Vitamin D Deficiency Highly Prevalent Among Epilepsy Patients

Caroline Cassels

December 06, 2007

December 6, 2007 (Philadelphia) — New research shows almost half of all patients with epilepsy are vitamin D deficient and suggests men are equally, if not more frequently, affected.


Presented here at the American Epilepsy Society 61st Annual Meeting, the study showed 44.5% of epilepsy patients — 45.3% of men and 43.7% of women — were vitamin D deficient, putting these patients at potential increased risk for a wide variety of conditions, including osteoporosis, autoimmune disease, cancer, cardiovascular disease, and infectious disease, among others.

"These results point out that vitamin D deficiency is very prevalent in the seizure population and that men are equally or even more often affected than women and therefore should not be overlooked or neglected," principal investigator Ioannis Karakis, MD, from Boston University School of Medicine, in Massachusetts, told Medscape Neurology & Neurosurgery.

The study's coinvestigator was Georgia Montouris, MD, also from Boston University School of Medicine.

According to Dr. Karakis, it is well-known that vitamin D deficiency in the general population is very common. In fact, he said, research by Michael F. Hollick, MD, PhD, also from Boston University School of Medicine, who is widely considered 1 of the top vitamin D researchers in the world, found that among a healthy group of physicians and residents, about one-third were vitamin D deficient (Tangpricha V et al. Am J Med. 2002;112:659-662).

More Risk Factors

According to Dr. Karakis, the investigators suspected vitamin D deficiency would be even higher in epilepsy patients, in large part because antiepileptic medications can affect vitamin D metabolism and lead to deficiency.

However, he said, patients with epilepsy often have other indirect risk factors that can predispose them to vitamin D deficiency, many of which relate to lifestyle changes due to their disease that limit sun exposure and physical activity and consequently impair their bone-mineral density.

"Being less ambulatory affects bone-mineral density, and staying indoors limits exposure to sunlight, which is a very important factor in vitamin D synthesis," said Dr. Karakis.

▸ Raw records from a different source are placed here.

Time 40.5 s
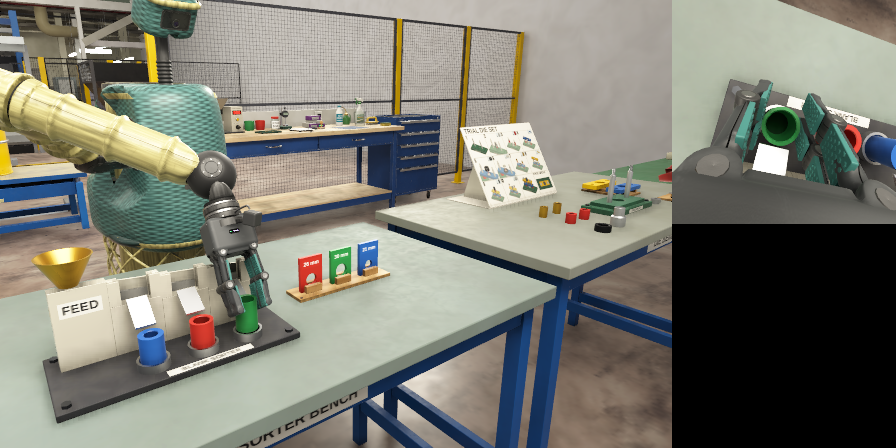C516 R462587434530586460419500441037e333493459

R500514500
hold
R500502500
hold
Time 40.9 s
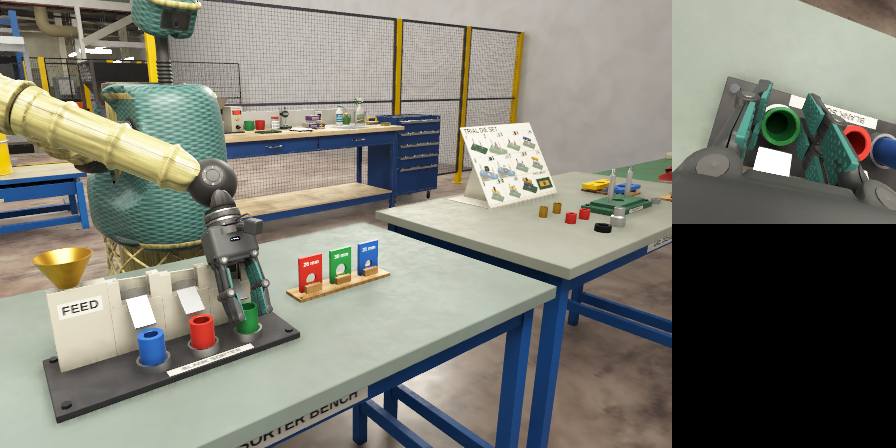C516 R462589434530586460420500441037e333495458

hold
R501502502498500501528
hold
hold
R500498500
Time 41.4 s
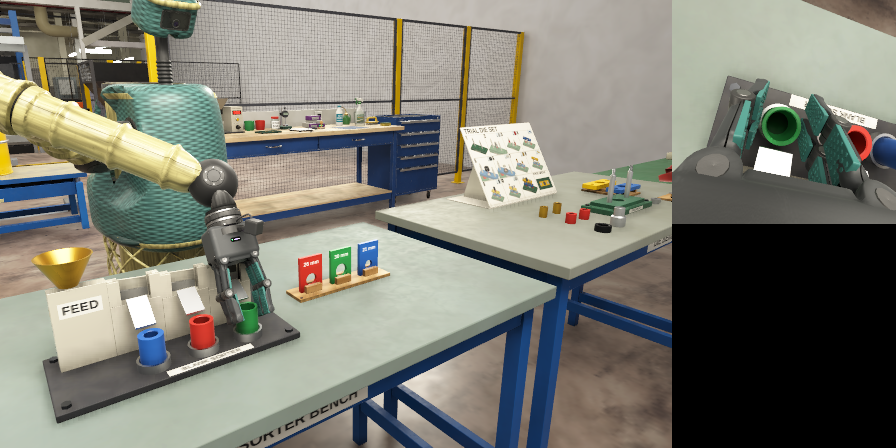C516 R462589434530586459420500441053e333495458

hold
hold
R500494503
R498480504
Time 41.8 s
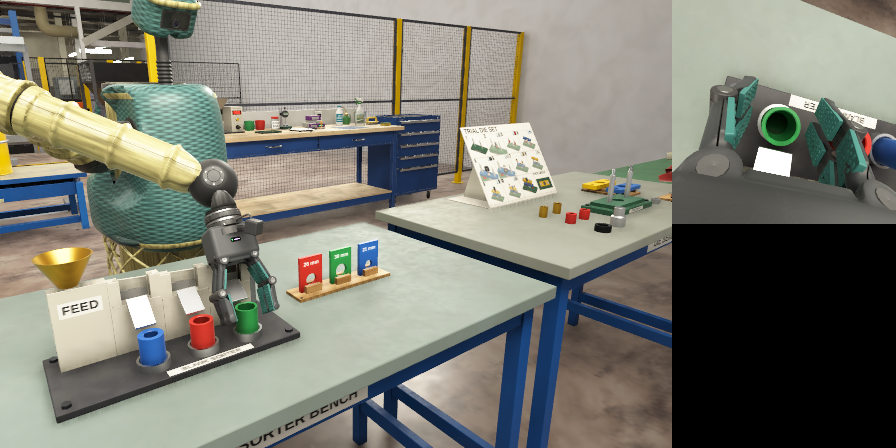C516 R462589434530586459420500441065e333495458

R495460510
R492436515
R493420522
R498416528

For the study, investigators measured 25-hydroxy-vitamin D levels in 285 ambulatory patients with a seizure disorder — 150 men and 135 women — attending a single-center seizure clinic.

Overall they found 44.5% (127) subjects had vitamin D deficiency, which was defined as serum levels of less than 20 ng/mL. When subjects were divided by sex, the study showed 45.3% (68) of men and 43.7% (59) of women had hypovitaminosis D.

All vitamin D deficient patients, said Dr. Karakis, were treated with 1 capsule of 50,000 IU of vitamin D2 per week for 8 weeks, at which time levels were rechecked. "Patients who were compliant experienced improvement," he said.

Men Deserve Equal Time

Dr. Karakis said it was somewhat surprising that vitamin D deficiency was more prevalent in men and highlights the need for clinicians to aggressively assess in this group of patients.

A subgroup analysis examined whether there was any difference in vitamin D deficiency–prevalence rates associated with monotherapy with enzyme-inducing antiepileptic drugs (EIAEDs) vs monotherapy with non–enzyme-inducing antiepileptics (NEIAEDs).

Practically speaking, said Dr. Karakis, NEIAEDs comprise the newer antiseizure medications, with the exception of valproate, an older AED that does not induce the hepatic cytochrome P450 system. Among the enzyme inducers, most are older agents, excluding oxcarbazepine, which is a partial enzyme inducer.

However, he said, with a prevalence rate of 46.2% and 34.2% for EIAEDs and NEIAEDs respectively, the difference was not very striking.

"The first indications from this study show that although the impact of non–enzyme-inducing antiepileptic medications on vitamin D levels is not as great [as EIAEDs], they still have an impact on bone health," said Dr. Karakis.

American Epilepsy Society 61st Annual Meeting: Abstract 3.337. November 30-December 4, 2007.